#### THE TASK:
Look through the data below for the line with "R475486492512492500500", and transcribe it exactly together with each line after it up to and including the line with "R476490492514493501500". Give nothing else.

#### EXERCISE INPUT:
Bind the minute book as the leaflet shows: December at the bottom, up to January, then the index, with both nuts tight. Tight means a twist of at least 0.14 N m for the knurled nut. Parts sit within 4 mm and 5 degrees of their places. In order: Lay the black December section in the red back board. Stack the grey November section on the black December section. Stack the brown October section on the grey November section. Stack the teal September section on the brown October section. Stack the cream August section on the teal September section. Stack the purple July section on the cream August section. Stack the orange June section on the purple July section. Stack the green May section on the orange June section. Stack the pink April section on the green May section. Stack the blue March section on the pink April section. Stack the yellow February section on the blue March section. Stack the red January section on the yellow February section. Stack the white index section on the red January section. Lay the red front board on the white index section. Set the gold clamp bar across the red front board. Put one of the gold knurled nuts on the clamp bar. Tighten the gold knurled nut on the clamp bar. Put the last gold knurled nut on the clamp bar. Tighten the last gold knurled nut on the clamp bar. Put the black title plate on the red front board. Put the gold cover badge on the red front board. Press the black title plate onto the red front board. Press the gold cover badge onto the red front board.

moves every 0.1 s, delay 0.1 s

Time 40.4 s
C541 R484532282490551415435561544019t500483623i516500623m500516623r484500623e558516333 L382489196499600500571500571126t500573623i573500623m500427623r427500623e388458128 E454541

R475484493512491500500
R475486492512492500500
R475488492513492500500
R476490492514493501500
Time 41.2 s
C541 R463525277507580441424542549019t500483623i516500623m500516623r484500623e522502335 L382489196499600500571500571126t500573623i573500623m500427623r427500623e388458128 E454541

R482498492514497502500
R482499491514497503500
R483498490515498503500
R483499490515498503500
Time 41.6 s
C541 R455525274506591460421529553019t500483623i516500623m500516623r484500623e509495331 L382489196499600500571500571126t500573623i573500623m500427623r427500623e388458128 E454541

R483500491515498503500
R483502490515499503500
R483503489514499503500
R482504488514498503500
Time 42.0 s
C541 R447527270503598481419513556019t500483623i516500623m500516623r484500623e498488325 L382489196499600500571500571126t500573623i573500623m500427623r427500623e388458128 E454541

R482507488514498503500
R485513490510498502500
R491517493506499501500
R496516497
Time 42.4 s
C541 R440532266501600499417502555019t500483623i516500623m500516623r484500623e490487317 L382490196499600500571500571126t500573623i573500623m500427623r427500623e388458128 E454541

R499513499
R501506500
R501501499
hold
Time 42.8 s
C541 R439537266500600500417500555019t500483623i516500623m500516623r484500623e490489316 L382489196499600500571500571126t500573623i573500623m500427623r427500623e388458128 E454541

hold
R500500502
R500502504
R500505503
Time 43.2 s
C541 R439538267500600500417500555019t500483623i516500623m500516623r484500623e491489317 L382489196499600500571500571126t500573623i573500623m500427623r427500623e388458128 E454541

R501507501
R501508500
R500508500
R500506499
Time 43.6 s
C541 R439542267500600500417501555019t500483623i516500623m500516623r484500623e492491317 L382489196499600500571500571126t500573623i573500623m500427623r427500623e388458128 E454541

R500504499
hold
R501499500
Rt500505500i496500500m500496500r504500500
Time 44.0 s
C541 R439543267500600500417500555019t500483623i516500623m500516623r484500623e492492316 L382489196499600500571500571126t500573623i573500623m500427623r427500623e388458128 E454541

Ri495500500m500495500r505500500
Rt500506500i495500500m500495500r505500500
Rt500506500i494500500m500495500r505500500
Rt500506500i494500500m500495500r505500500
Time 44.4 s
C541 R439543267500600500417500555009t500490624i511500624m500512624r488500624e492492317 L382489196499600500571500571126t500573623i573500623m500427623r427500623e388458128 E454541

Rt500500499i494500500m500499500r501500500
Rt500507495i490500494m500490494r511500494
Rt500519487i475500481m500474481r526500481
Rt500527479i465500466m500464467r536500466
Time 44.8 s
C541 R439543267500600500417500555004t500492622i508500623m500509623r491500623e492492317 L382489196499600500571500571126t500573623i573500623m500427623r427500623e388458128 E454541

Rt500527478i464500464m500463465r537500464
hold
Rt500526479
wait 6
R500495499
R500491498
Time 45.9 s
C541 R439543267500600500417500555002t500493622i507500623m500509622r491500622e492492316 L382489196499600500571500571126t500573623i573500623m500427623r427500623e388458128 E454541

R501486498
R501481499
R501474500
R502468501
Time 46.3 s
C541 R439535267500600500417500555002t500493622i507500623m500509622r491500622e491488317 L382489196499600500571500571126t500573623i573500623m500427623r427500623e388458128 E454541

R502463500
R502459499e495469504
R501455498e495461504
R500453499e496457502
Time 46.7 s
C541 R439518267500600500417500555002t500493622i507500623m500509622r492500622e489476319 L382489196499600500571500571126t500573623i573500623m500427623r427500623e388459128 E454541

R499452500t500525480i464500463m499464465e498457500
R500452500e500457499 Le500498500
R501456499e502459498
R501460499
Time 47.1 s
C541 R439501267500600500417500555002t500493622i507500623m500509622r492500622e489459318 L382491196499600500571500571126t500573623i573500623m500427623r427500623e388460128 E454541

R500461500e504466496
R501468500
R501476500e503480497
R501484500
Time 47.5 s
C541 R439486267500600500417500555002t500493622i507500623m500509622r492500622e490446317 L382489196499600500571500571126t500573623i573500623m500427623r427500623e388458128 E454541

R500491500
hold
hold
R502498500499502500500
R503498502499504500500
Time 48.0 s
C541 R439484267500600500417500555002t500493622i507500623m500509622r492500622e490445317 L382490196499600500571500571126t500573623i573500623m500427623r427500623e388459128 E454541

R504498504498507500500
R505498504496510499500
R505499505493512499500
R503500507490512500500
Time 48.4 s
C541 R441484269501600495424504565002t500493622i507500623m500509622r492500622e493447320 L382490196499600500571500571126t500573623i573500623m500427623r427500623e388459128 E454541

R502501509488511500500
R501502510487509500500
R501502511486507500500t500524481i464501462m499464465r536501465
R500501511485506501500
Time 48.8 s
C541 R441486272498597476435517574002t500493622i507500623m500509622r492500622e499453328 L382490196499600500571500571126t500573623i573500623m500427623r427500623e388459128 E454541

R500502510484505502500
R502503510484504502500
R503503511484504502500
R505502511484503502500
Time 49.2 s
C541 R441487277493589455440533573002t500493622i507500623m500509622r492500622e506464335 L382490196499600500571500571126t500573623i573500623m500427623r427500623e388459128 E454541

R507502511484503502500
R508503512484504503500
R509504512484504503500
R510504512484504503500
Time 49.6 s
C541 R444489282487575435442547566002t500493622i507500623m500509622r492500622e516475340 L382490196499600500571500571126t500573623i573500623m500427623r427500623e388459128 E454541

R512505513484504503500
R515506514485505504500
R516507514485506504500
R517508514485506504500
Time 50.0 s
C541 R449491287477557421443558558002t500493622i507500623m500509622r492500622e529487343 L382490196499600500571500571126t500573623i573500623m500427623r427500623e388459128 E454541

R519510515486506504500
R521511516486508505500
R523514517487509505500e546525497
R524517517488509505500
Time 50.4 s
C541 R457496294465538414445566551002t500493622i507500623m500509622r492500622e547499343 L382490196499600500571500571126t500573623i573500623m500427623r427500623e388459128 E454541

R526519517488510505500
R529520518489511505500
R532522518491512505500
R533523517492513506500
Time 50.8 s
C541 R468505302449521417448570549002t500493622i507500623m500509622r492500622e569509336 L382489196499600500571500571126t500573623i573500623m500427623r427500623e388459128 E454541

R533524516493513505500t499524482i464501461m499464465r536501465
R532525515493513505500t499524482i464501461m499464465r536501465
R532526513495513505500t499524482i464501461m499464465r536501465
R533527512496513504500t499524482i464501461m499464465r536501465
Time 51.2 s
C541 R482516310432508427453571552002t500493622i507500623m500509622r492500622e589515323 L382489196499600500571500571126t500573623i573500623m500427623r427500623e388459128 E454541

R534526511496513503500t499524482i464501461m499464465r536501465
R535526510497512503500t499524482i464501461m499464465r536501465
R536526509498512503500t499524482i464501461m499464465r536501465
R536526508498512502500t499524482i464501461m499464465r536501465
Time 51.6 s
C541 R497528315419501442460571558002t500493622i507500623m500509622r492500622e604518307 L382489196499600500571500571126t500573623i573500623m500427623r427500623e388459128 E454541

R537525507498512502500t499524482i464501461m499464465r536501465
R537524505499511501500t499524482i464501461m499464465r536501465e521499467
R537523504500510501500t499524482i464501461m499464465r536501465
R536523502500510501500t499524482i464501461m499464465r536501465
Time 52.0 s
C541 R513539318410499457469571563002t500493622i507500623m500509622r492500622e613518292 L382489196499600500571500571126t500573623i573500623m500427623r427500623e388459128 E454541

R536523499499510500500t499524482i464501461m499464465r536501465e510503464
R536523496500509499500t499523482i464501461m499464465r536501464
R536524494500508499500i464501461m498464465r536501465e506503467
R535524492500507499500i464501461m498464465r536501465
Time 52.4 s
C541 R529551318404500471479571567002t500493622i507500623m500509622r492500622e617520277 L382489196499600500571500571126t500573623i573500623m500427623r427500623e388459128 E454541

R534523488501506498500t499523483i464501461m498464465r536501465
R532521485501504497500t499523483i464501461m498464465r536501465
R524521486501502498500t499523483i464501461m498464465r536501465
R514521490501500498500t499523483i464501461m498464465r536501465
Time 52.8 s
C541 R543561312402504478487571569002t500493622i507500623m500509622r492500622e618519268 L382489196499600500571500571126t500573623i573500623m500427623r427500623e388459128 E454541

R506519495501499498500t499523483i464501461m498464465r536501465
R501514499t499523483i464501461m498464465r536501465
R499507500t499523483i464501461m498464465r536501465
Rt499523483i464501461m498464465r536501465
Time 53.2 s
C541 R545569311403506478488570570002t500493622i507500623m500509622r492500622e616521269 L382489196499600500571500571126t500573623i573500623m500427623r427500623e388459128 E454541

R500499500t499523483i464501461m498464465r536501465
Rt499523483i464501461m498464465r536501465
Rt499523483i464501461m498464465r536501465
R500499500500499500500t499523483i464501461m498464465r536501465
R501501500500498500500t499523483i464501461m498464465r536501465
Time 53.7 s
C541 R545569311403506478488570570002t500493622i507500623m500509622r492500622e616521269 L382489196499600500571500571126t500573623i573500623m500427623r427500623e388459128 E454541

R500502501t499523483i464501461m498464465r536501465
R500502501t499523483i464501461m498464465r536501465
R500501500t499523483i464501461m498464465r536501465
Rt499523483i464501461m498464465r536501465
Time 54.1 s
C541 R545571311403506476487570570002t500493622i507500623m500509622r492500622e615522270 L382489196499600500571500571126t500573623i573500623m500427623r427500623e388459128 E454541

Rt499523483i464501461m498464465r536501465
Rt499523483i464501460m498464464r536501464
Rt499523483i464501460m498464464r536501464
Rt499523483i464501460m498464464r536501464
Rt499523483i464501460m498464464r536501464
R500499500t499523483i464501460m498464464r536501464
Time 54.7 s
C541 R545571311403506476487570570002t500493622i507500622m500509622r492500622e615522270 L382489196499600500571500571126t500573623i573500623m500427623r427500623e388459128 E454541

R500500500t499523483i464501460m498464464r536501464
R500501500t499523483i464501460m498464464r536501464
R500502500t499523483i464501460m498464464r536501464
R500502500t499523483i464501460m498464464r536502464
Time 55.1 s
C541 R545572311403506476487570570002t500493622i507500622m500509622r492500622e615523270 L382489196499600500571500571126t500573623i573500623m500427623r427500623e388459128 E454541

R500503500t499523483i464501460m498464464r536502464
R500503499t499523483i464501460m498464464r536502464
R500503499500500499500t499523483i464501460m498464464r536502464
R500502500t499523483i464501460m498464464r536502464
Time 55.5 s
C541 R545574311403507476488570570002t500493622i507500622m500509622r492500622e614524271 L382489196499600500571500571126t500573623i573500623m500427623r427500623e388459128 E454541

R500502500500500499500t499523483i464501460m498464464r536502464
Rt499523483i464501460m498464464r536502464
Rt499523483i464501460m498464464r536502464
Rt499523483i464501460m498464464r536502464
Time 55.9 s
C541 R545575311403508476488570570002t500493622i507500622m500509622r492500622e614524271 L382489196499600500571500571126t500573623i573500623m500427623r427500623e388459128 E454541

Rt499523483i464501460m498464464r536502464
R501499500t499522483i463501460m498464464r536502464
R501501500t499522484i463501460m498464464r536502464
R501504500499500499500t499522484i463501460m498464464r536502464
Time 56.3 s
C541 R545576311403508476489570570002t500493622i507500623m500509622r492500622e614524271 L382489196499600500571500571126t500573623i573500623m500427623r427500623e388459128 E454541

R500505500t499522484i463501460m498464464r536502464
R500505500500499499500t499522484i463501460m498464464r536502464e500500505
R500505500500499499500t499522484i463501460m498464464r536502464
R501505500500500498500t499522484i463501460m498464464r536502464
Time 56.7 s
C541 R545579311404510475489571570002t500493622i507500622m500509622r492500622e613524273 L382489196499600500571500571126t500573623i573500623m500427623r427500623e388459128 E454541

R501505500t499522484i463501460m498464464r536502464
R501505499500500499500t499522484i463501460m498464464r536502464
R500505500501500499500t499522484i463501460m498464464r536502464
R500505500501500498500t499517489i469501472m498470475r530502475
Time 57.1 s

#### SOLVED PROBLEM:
R475486492512492500500
R475488492513492500500
R476490492514493501500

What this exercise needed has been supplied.